Jonathan and Clare love each other, but Jonathan’s sexuality
is proving to be a stumbling block to Clare’s desire to have
a baby. Shortly after meeting Bobby, Clare falls in love with
him, and he with her. Both of them still adore Jonathan, and
so an unconventional—and ambiguously unhappy—three-way domestic
arrangement is arrived at. Hence, the idyllic house in Woodstock.
As is to be expected whenever a gay man, a baker, and a designer
go into business together, a café is opened.
Bobby thinks their life together is perfect, but Jonathan
and Clare have issues—namely, their feelings for each other.
It’s hard to feel involved with their conundrum, because Jonathan
is a just a composite of gay sensibilities, and arty Clare
comes off as shrill rather than interestingly neurotic (Wright
Penn is uncharacteristically disappointing).
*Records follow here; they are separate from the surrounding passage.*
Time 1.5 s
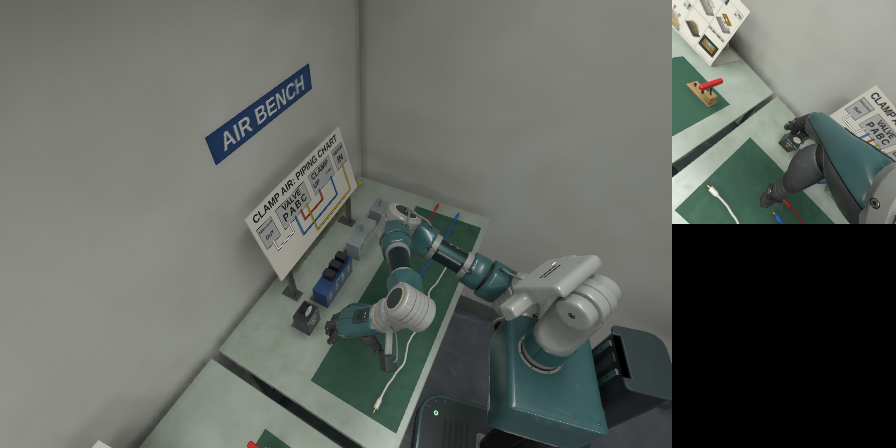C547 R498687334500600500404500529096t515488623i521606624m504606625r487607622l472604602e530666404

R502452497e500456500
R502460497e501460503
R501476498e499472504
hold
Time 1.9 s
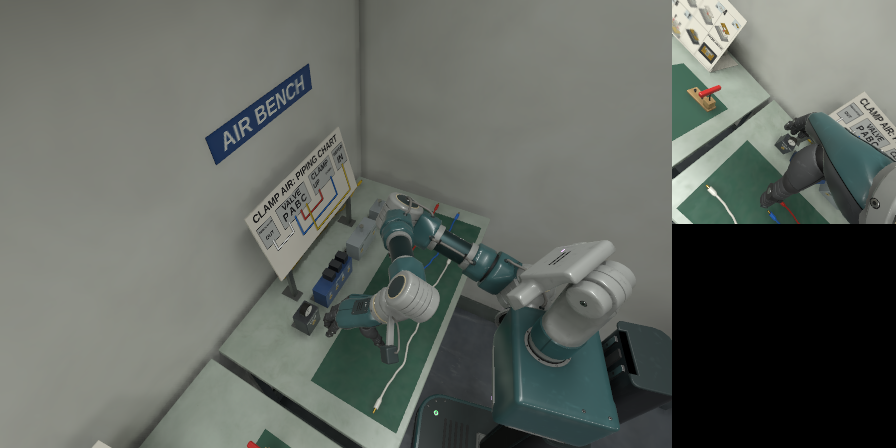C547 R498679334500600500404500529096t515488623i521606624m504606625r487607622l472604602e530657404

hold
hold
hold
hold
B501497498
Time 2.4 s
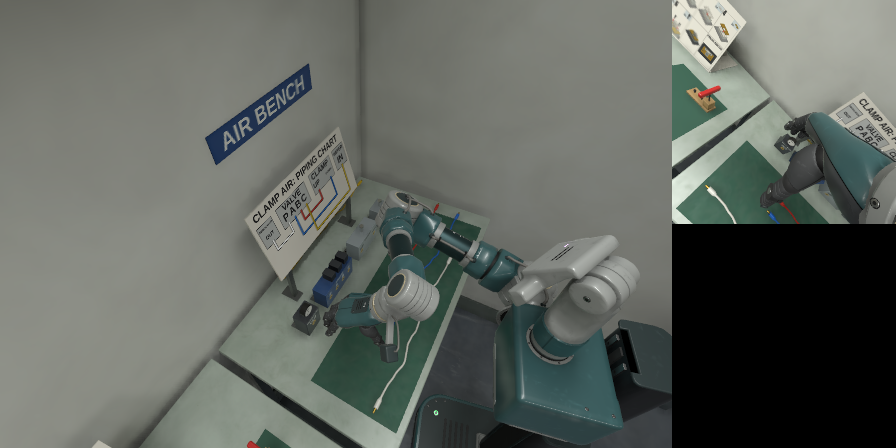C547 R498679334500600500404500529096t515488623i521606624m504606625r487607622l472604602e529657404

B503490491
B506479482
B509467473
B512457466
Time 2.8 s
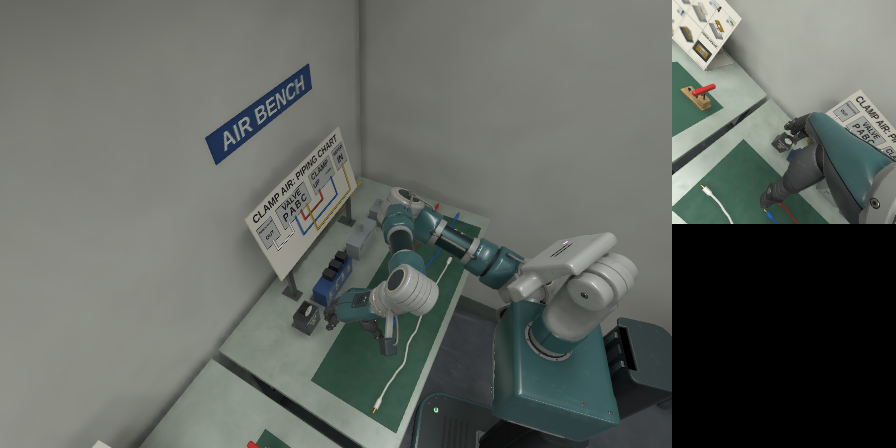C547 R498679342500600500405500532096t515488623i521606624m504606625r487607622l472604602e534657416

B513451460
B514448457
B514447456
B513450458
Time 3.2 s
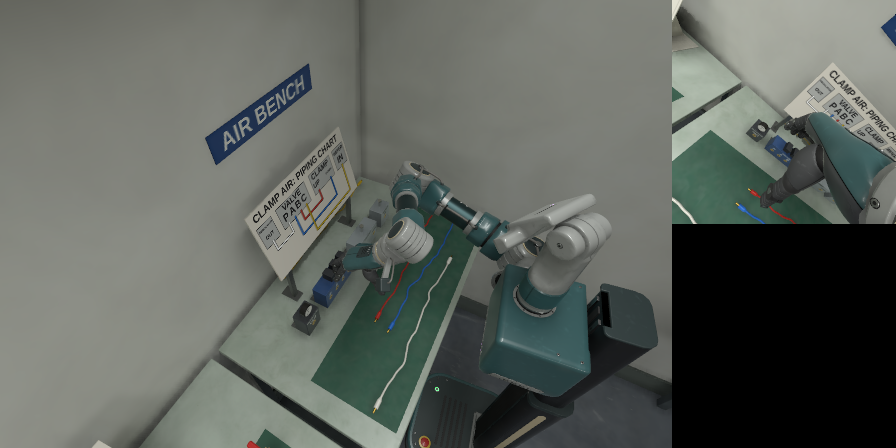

Instead of delving
into the personalities of the three leads, Mayer presents
them as icons of the 1980s, with Bobby serving as the steadfast
hippie holdover. Nostalgia, rather than displacement, is the
dominant motif.
Only Farrell, surprisingly convincing as a nurturing slacker,
manages to add nuance to his character: Due to the tragedies
of his younger life, Bobby forms an indissoluble bond with
those he cares about. His instinctive preference for putting
his attachments above other considerations is the only truly
moving element in a film that tries—and fails—to be moving
in its every camera angle and line of dialogue.